Keynote Speakers

 

ASA Fellow, Prof. Ding-Geng Chen
Arizona State University, USA

Professor (Din) Ding-Geng Chen is an elected fellow of the American Statistical Association (ASA) and an elected member of the International Statistics Institute (ISI). He is currently the executive director and professor in biostatistics at the College of Health Solutions, Arizona State University, USA. He is also the South Africa Research Chair Initiatives (SARChI) Tier-1 research chair in biostatistics established by the Department of Science and Technology (DST), National Research Foundation (NRF), and South Africa Medical Research Council (SAMRC), to lead the research, development and capacity building in biostatistics across Africa, an extraordinary professor at the Department of Statistics, University of Pretoria, South Africa, and an honorary professor at the School of Mathematics, Statistics and Computer Science, University of KwaZulu-Natal, South Africa. Professor Chen served as a distinguished professor in biostatistics at the University of North Carolina-Chapel Hill, a biostatistics professor at the University of Rochester Medical Center, the Karl E. Peace endowed eminent scholar chair in biostatistics from the Jiann-Ping Hsu College of Public Health at the Georgia Southern University, and a professor in biostatistics at the South Dakota State University. His research has been funded by NIH/NSF with more than 200 professional publications and 33 co-authored/co-edited books on biostatistics clinical trials, biopharmaceutical statistics, interval-censored survival data analysis, meta-analysis, public health statistics, statistical causal inferences, statistical methods in big-data sciences, and Monte-Carlo simulation-based statistical modeling. He has been invited internationally to give scientific speeches, short courses, and tutorials at various scientific conferences.

Speech Title: "Integrative Data Harmonization and Statistical Joint Modeling in Evidence-Based Research"

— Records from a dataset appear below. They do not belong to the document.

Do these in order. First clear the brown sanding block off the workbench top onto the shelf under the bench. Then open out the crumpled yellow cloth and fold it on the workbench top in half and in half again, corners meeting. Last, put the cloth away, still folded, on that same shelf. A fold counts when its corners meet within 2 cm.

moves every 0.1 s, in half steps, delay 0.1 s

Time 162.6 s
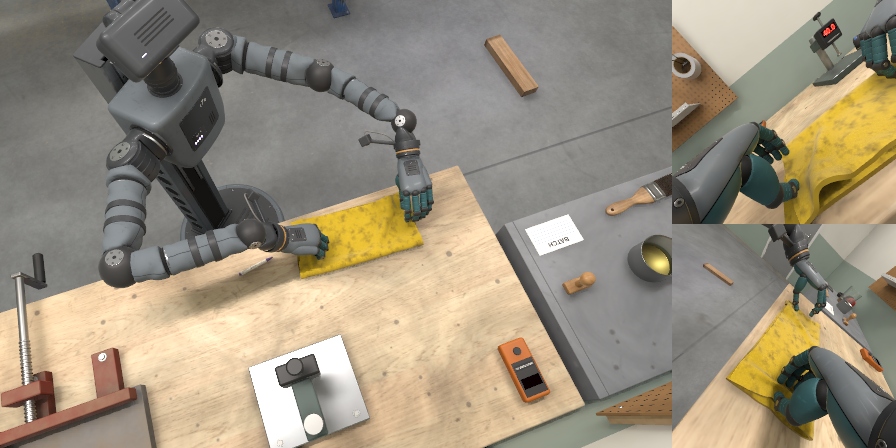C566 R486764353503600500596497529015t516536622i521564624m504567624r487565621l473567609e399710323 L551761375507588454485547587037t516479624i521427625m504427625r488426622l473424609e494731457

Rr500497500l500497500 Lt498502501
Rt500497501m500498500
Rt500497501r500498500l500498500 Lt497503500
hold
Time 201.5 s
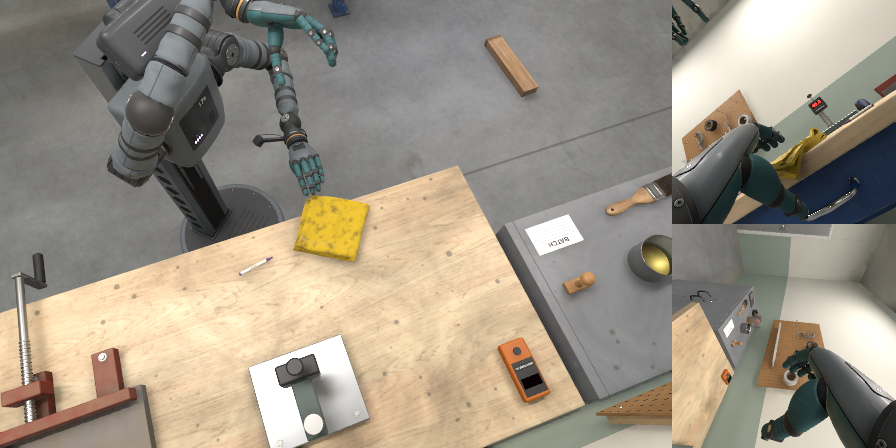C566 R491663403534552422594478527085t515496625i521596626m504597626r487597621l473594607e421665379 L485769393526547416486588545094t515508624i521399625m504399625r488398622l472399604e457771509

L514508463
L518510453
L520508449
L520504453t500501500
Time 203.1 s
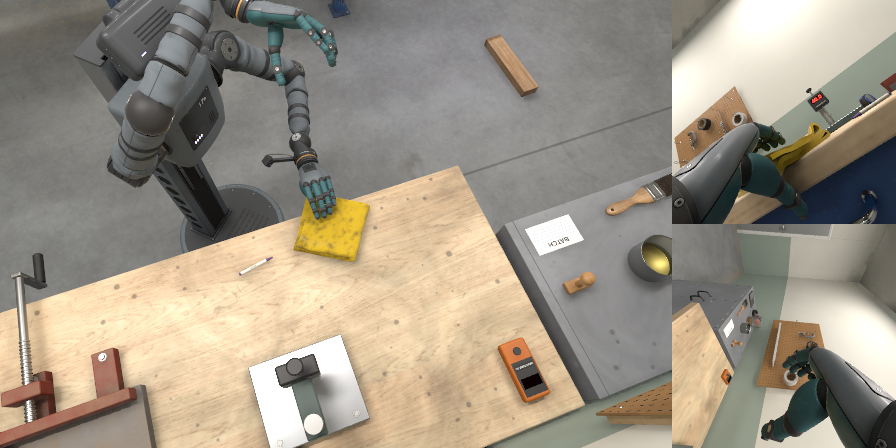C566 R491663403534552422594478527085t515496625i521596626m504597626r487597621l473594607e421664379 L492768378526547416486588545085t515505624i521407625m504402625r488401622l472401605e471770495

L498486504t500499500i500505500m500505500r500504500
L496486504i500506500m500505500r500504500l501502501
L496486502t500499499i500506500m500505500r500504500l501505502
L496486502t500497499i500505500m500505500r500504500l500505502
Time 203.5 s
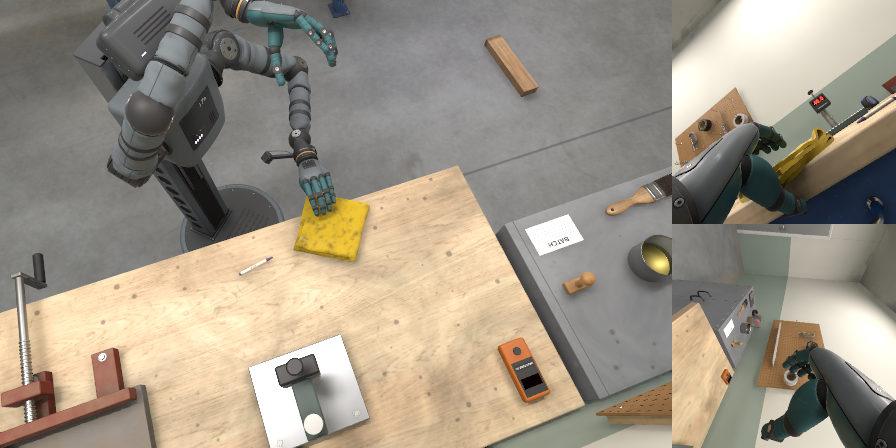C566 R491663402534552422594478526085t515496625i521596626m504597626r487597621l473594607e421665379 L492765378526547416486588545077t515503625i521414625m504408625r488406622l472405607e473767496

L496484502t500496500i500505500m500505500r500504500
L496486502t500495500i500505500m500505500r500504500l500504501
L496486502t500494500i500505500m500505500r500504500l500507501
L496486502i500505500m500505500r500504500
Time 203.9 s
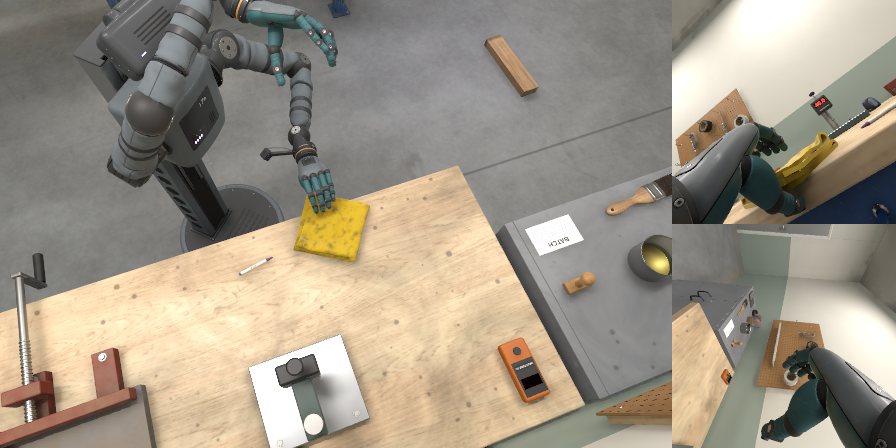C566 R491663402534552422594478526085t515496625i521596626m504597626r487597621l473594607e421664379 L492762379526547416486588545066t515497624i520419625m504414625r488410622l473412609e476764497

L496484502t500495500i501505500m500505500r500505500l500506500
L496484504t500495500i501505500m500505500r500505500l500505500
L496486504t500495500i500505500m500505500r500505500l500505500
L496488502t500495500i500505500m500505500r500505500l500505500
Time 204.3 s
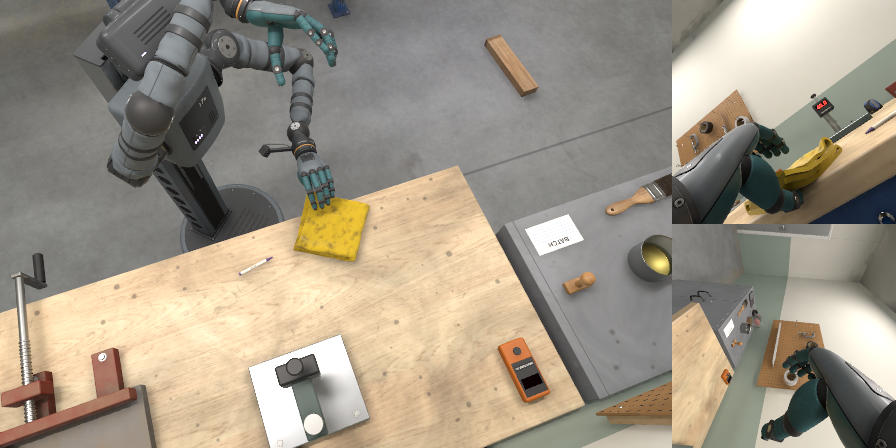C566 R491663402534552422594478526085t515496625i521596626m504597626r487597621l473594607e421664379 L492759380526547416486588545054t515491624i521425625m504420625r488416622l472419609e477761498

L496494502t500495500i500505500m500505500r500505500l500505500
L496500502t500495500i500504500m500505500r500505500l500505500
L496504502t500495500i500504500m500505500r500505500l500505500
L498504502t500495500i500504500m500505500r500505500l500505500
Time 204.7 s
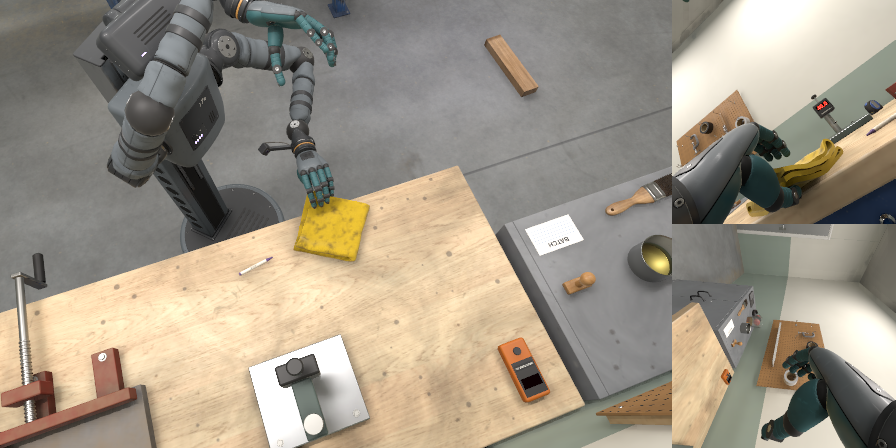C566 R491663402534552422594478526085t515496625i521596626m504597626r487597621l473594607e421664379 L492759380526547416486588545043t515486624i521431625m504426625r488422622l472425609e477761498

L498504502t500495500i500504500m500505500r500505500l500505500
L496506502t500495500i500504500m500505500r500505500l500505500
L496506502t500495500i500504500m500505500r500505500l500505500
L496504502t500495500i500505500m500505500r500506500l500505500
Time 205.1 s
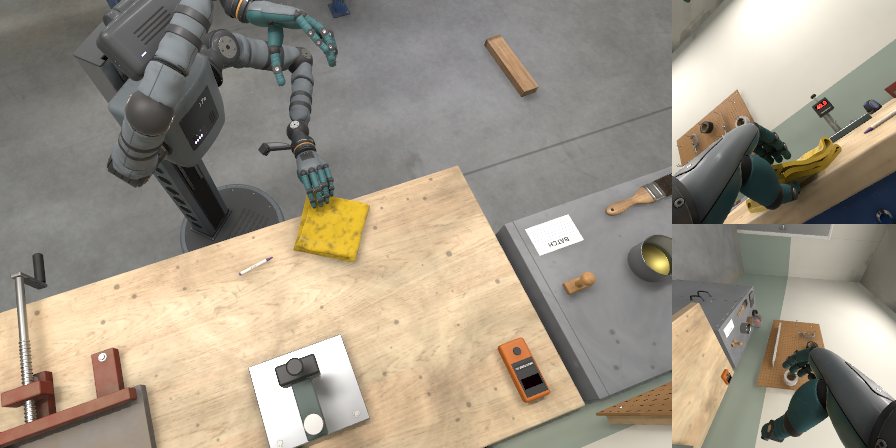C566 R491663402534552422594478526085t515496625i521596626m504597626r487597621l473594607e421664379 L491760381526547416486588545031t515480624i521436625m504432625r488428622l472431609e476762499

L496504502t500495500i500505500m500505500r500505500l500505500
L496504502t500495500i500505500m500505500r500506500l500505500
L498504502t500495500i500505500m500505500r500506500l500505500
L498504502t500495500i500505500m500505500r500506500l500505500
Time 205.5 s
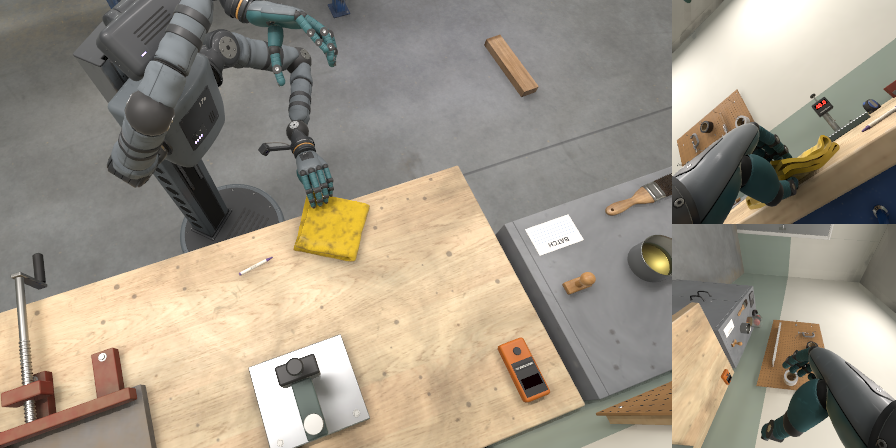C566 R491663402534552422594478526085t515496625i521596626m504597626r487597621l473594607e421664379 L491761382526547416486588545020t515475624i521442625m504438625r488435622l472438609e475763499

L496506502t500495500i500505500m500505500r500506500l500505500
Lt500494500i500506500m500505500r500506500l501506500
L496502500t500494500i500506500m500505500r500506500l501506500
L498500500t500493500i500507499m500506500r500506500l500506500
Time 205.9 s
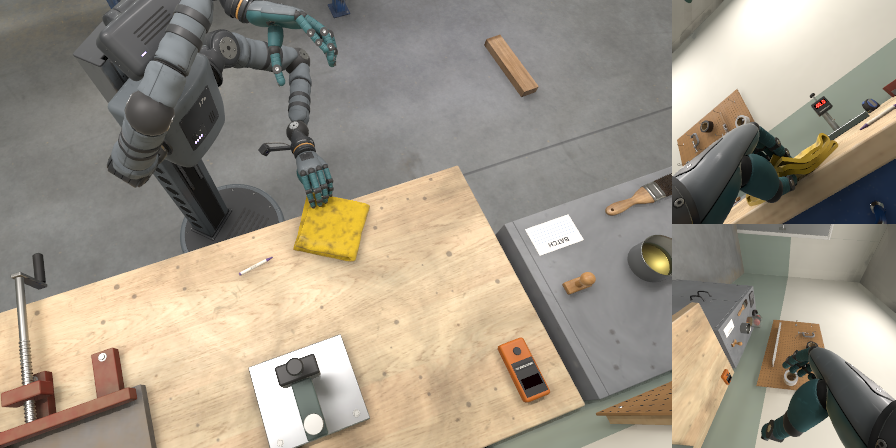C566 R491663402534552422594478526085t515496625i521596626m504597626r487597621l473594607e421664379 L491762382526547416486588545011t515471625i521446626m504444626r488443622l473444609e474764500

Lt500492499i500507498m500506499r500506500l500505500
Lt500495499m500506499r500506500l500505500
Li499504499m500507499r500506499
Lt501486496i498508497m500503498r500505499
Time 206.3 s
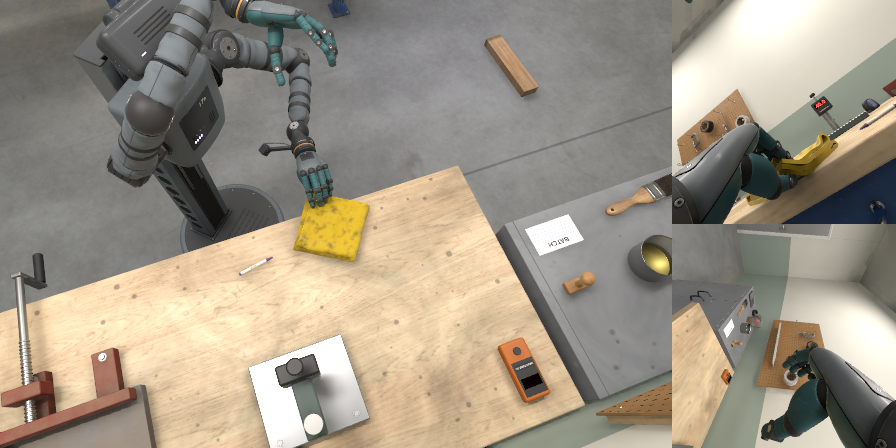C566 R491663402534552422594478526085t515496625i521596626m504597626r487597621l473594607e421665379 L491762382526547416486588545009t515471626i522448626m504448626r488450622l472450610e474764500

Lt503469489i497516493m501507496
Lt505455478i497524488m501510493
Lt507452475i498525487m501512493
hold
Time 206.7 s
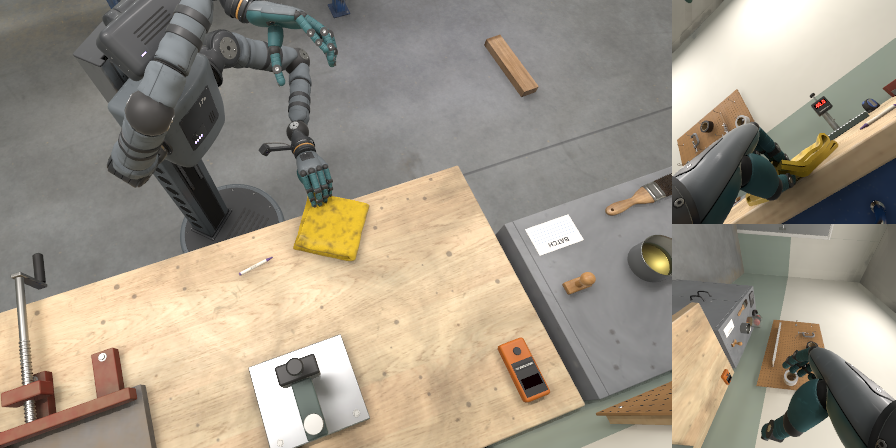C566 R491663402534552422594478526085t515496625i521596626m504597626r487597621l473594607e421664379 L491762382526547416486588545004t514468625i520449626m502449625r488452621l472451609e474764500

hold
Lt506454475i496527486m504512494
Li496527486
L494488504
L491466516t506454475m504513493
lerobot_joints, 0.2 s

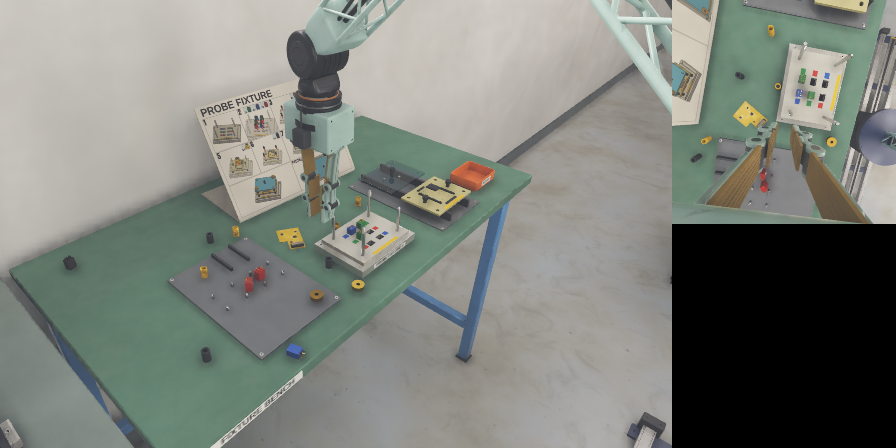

Abstract: Drawing on theory and prior research, evidence-based research can generate data from different sources and phases of research. A central feature of evidence-based research is the sequential and longitudinal implementation with that research participants may drop out or die/censored during the study. This presentation is firstly to give an overview of pitfalls in longitudinal data analysis and further discuss the integrative data harmonization with joint modeling of longitudinal data and time-to-event (such as drop out and censored) data simultaneously using real data from a cardiology multicenter clinical trial (IMPI trial) and HIV/AIDS trial. We demonstrate that the integrative data harmonization has the potential to produce a more efficient and more powerful statistical analysis.

 

Prof. Carlos A. Coelho
NOVA University of Lisbon, Portugal

Carlos A. Coelho is a Full Professor of Statistics at the Mathematics Department of Faculdade de Ciências e Tecnologia of NOVA University of Lisbon. He holds a Ph.D. in Biostatistics by The University of Michigan, Ann Arbor, MI, U.S.A., and his main areas of research are Mathematical Statistics and Distribution Theory, namely the derivation of Likelihood Ratio Tests for elaborate structures of covariance matrices and for MANOVA-like models under the assumption of elaborate covariance structures, as well as the study and development of exact and near-exact distributions for these and other likelihood ratio test statistics used in Multivariate Analysis. Other areas of interest are Estimation, Univariate and Multivariate Linear, Generalized Linear and Mixed Models, etc. Carlos A. Coelho is an Elected Member of the International Statistical Institute and has served as Associate Editor in the Editorial Boards of REVSTAT and Journal of Interdisciplinary Mathematics and currently serves in the Editorial Boards of Journal of Applied Statistics, Journal of Statistical Theory and Practice, American Journal of Mathematical and Management Sciences and Discussiones Mathematicae-Probability and Statistics and is Associate Editor of the Springer Book series “Emerging Topics in Statistics and Biostatistics”. Carlos A. Coelho, a Fulbrighter, is also vice-president of Fulbrighters Portugal – the Portuguese Fulbright Alumni Association.

Speech Title: "Is it Possible to Develop a Likelihood Ratio Test for High-Dimensional MANOVA?"

Abstract: The presentation answers the question: “Is it possible to develop a Likelihood Ratio Test (LRT) for the one-way MANOVA problem?”. Although most researchers in the area of Statistics may think that the answer to this question is a ‘No’, we will show that it is indeed a ‘Yes’! The presentation also shows the advantages of the LRT developed in relation to other existing tests, namely in terms of power and control of the Type I error rate. A quite simple, but very well-performing, Normal asymptotic distribution is obtained for the test statistic and a number of simulation results show the advantages of the LRT and its adequacy even for non-normal, highly skewed and/or heavy tailed distributions.